Please don't take this the wrong way, but this is the kind of question that indicates that you're not qualified to even take a swing at this project. I'm not an expert on hydrogen propulsion, nor am I an expert on compressed gas systems. But I am enough of a red-neck to know that when you've got a compressed gas cylinder, at over 2000 psi, you don't need to add compressed air to the line to push the other gas out. By the time hydrogen is compressed down enough that it is a liquid at room temperature, it will be MORE THAN HAPPY to come out of a valve far faster than you would like it to. That's why the compressed gas cylinder has a regulator on top.

Watch this video to see what happens when a compressed gas cylinder has its regulator knocked off: MythBusters: Air Cylinder Rocket - YouTube

How's that for thrust? No additional energy needed.

Here is the one, fundamenal, insurmountable limitation in your idea to build a hand-mounted repulsor: Newton's Third Law. Assuming you can get your repulsor working, whatever force you impart on an object will be equally imparted back on you.
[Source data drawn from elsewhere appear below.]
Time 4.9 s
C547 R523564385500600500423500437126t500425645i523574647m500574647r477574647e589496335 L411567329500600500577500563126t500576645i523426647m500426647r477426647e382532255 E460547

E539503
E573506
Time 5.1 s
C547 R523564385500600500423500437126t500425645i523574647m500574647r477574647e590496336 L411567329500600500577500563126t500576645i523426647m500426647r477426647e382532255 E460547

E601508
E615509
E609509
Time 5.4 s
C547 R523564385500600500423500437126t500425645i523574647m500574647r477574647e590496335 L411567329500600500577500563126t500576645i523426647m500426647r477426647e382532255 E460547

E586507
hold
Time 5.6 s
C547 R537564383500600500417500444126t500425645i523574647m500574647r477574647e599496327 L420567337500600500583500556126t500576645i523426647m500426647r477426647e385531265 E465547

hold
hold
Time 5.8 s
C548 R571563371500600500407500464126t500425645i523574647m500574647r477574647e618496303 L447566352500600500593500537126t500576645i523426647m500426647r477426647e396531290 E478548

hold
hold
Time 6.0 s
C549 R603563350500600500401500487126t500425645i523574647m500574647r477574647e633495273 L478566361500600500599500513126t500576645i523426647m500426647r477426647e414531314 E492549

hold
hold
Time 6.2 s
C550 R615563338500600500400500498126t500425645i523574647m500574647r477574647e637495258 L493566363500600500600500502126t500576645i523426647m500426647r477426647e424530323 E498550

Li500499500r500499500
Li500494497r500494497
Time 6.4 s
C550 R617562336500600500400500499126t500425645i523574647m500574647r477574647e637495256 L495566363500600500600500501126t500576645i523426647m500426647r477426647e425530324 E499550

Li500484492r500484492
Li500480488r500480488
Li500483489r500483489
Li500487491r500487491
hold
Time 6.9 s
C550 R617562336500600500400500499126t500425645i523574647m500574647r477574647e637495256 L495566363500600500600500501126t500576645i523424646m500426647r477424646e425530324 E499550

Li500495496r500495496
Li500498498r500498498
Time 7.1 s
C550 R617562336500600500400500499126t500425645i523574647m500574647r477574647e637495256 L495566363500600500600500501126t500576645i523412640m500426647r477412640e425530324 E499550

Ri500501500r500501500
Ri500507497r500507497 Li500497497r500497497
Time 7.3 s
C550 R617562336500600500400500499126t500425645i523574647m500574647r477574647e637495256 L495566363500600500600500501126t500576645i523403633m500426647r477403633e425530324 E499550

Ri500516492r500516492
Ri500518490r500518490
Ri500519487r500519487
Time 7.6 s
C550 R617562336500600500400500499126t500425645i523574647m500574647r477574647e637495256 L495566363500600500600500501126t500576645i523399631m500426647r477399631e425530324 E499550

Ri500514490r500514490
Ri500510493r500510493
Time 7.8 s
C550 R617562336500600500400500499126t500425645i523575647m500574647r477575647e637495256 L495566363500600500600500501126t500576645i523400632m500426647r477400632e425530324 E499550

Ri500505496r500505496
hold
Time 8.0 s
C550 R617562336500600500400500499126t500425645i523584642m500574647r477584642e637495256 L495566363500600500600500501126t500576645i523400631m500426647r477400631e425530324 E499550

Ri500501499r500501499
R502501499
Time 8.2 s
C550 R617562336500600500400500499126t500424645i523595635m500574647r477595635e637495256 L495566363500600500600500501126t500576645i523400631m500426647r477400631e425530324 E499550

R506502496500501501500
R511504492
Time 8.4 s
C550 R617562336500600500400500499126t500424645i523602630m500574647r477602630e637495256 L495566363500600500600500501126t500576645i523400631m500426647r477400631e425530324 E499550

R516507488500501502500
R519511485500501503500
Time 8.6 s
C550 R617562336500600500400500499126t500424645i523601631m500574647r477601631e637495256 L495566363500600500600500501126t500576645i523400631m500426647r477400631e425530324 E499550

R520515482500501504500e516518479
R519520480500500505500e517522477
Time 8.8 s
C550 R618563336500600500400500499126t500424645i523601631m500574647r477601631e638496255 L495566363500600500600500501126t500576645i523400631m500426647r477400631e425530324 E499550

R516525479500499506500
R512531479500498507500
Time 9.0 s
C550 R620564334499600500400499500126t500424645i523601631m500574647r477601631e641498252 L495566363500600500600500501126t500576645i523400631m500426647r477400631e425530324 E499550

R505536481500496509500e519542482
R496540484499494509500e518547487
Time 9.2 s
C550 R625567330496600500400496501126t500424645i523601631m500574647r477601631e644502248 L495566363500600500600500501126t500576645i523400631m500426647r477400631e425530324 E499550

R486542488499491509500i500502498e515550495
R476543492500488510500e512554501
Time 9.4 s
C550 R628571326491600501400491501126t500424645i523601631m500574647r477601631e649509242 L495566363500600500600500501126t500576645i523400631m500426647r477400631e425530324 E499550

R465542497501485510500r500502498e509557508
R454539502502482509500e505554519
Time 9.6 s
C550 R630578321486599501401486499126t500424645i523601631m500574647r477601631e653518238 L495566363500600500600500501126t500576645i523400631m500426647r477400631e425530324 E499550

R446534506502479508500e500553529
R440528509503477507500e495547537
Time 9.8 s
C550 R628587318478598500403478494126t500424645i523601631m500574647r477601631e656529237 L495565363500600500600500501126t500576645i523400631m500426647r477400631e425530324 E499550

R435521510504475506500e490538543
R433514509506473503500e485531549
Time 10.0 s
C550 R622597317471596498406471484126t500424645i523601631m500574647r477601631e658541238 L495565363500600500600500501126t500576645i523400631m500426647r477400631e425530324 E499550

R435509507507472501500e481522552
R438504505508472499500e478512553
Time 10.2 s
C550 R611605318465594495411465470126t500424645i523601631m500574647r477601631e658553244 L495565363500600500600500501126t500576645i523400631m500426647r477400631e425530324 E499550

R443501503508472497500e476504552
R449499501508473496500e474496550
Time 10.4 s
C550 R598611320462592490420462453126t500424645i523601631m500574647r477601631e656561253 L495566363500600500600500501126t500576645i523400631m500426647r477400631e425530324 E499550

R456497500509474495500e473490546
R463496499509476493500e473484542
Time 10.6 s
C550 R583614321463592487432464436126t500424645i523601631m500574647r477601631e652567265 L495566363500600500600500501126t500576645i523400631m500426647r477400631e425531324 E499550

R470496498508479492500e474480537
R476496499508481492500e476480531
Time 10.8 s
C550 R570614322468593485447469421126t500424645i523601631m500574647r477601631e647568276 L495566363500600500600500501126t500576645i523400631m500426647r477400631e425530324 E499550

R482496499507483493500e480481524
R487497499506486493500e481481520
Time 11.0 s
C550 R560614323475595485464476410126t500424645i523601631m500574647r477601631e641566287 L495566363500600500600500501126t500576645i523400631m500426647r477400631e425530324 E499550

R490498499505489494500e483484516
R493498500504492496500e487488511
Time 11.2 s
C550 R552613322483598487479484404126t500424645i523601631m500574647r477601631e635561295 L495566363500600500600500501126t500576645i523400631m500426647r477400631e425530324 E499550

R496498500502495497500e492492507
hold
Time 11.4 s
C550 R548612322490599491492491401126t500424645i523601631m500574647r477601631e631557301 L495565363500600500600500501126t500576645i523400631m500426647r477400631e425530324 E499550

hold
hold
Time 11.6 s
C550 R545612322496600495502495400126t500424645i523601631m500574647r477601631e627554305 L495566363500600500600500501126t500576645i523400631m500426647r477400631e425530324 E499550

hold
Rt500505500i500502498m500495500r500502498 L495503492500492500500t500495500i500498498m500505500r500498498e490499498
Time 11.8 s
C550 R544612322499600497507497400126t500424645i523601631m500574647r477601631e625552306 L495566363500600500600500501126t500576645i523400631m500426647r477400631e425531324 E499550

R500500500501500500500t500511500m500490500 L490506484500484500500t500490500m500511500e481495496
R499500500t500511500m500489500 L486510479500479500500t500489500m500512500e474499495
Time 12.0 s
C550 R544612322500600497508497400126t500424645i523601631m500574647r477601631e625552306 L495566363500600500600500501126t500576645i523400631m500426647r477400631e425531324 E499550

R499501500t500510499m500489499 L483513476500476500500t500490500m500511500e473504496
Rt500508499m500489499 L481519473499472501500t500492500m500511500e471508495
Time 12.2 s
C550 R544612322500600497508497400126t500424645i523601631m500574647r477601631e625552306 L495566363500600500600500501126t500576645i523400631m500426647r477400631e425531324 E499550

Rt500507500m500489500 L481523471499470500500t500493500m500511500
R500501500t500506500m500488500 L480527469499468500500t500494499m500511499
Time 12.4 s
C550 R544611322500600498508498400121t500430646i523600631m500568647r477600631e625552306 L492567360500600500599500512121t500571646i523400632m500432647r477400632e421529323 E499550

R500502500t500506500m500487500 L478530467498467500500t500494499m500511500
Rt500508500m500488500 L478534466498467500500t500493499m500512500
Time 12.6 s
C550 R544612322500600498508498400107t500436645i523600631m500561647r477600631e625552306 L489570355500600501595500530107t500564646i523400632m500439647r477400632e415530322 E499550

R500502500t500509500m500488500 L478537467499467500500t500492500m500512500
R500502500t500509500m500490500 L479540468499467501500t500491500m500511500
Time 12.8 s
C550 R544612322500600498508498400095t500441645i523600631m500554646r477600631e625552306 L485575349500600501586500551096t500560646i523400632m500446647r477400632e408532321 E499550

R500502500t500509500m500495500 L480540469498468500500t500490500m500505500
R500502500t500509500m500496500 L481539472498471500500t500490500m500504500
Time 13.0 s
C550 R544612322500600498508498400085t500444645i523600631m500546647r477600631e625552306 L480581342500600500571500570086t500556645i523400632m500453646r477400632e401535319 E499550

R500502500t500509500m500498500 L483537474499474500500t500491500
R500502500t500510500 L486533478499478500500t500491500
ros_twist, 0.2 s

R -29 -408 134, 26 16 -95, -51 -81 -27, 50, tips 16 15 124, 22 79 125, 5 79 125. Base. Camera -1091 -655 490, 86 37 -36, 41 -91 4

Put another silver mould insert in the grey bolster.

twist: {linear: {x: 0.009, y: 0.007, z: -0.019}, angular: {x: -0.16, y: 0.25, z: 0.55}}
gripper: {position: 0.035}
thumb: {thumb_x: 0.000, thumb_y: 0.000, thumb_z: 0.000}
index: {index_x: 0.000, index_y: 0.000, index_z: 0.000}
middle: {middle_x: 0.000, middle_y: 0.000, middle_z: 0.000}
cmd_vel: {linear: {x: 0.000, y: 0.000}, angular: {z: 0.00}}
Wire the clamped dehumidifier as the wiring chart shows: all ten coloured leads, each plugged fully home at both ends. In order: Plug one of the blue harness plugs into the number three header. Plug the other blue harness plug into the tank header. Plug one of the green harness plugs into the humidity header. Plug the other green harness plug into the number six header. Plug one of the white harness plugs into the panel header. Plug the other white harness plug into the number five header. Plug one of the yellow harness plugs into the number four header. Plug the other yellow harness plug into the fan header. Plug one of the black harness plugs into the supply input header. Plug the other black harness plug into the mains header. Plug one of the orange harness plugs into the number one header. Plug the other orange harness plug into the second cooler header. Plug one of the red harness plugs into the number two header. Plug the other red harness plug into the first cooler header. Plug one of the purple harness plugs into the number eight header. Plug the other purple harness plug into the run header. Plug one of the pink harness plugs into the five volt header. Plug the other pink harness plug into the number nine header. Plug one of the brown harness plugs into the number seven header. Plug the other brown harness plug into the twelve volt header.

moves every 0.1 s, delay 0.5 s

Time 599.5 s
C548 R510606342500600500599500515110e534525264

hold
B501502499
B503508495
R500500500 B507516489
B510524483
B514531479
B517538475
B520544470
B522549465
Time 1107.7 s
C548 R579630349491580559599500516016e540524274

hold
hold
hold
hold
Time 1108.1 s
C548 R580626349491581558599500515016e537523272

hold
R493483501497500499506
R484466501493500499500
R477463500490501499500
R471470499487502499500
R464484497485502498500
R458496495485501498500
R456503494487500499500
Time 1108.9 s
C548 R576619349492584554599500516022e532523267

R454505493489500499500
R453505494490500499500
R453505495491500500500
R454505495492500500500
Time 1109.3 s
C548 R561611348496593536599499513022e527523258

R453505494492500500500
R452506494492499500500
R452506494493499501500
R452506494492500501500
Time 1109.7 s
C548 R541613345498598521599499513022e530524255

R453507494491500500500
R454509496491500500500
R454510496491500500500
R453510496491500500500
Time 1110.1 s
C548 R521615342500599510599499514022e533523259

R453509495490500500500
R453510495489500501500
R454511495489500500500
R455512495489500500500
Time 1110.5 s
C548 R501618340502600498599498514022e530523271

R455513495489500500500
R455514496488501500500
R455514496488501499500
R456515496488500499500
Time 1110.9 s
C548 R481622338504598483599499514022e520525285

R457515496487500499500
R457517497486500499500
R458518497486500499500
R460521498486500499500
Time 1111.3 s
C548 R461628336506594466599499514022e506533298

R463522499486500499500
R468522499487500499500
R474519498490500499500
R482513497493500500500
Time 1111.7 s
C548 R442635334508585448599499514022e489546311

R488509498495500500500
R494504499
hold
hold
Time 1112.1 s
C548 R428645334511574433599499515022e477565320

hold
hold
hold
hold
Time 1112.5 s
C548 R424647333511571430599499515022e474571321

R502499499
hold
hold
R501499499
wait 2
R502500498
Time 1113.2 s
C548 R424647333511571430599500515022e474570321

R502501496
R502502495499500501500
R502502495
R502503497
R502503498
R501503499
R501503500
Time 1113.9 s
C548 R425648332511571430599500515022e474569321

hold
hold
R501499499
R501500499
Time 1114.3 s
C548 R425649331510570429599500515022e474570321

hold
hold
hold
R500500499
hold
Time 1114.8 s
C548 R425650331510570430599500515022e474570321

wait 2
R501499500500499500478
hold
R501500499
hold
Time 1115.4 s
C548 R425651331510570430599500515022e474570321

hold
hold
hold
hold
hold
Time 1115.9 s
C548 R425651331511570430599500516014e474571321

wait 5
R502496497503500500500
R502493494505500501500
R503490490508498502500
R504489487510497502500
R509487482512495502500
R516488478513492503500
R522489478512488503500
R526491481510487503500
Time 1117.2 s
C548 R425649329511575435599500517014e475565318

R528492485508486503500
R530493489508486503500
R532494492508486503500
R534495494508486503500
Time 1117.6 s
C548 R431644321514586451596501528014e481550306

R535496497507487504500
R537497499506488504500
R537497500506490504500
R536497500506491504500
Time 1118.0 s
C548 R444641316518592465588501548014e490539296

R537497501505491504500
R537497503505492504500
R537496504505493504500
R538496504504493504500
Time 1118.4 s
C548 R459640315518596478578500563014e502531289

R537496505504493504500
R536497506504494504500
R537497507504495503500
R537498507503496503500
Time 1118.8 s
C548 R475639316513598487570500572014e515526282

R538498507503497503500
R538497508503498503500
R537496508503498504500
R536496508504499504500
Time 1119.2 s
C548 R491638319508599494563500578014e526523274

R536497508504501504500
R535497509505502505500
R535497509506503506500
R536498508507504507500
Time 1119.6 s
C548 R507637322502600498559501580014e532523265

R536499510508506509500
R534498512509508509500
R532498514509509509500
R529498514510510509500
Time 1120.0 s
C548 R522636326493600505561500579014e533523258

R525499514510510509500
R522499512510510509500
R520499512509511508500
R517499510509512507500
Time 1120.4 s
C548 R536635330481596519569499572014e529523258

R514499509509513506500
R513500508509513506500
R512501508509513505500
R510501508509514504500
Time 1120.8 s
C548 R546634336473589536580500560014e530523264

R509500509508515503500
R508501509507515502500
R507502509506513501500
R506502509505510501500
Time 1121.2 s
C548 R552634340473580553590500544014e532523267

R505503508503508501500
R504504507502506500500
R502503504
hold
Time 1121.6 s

So you will not be able to move any object larger or heavier than you could with your arms. So if you are imagining that you can harness the power of hydrogen to generate huge amounts of thrust that knock over cars and blow down walls, sorry--not going to work. If you exert enough force on a car to knock the car over, what will happen is that you will fall down and the car will stay where it was, as if the car had hit you with that amount of force instead.

Obviously we have a miscommunication here.
I am talking about a simple system, no compressed tanks or anything.

Compressed air->check valve-> __
H2 Generator-> check valve-> /--- Y connector -> thruster

I do not want to be able to shoot energy beams at cars and blow down walls. i want what you thought i didn't want. me being propelled by the force. That's what my goal is.

Though now I'm thinking about a pulse jet system.

WireJunky:
Obviously we have a miscommunication here.
I am talking about a simple system, no compressed tanks or anything.

How can you have liquid H2 without a pressurized tank? H2 is not liquid at STP.

joshuabardwell:

WireJunky:
Obviously we have a miscommunication here.
I am talking about a simple system, no compressed tanks or anything.

How can you have liquid H2 without a pressurized tank? H2 is not liquid at STP.

I am not talking about liquid H2. I'm talking about GAS H2.

WireJunky:
I am not talking about liquid H2. I'm talking about GAS H2.

I'm so confused.

... and with that, I'm going to unsub from this thread. Good luck with your endeavor, and by "good luck," I mean, "I hope you don't somehow manage to figure out just enough of this process to seriously injure yourself."